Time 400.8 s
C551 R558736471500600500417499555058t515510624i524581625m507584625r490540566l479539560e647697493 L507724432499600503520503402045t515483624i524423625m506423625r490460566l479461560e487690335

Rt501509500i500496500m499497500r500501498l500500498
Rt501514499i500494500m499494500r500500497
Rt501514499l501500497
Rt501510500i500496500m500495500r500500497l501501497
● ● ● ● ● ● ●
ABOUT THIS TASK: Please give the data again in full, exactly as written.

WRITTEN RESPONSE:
Time 400.8 s
C551 R558736471500600500417499555058t515510624i524581625m507584625r490540566l479539560e647697493 L507724432499600503520503402045t515483624i524423625m506423625r490460566l479461560e487690335

Rt501509500i500496500m499497500r500501498l500500498
Rt501514499i500494500m499494500r500500497
Rt501514499l501500497
Rt501510500i500496500m500495500r500500497l501501497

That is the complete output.